The Federal Reserve is in a tough spot. There is likely to be some economic challenges still to come over the next 12 - 24 months. But, it’s not the time to over react. And, it’s definitely not the time to “pull everything out” and bury your money in the back yard or put it under your mattress. We will work our way through it.

There’s actually a lot of amazing things on the horizon in the next few years because of the amazing convergence of technology, artificial intelligence, and ingenuity that we’ve seen since this pandemic has hit. I’ll try to write about some of that in the next few weeks.

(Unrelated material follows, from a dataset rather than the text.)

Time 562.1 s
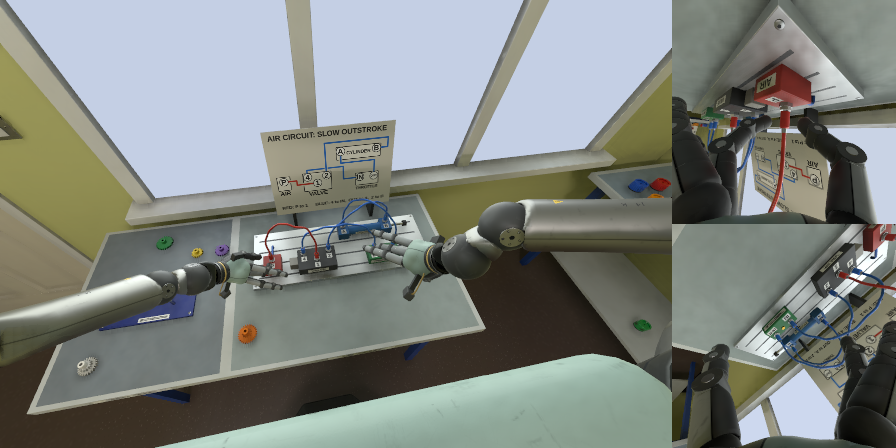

For now, I’m going to wrap this up and get tuned in for the third day of the Mauldin Economics SIC.  Today, we get to hear from Charles Gave, Peter Boockvar, and one of my favorite economic researchers, Jim Bianco, among others. The headliner is George Friedman, a global strategist who is the author of The Storm Before the Calm: America’s Discord, the Coming Crisis of the 2020’s, and the Triumph Beyond. I know you probably have never heard of these folks, but I find them extremely insightful and am excited to hear what they have to say.

I hope that you have a great weekend.


The views stated in this letter are not necessarily the opinion of First Allied Securities, Inc. and should not be construed directly or indirectly as an offer to buy or sell any securities mentioned herein.  Due to volatility within the markets mentioned, opinions are subject to change without notice. Information is based on sources believed to be reliable; however, their accuracy or completeness cannot be guaranteed.  Past performance does not guarantee future results.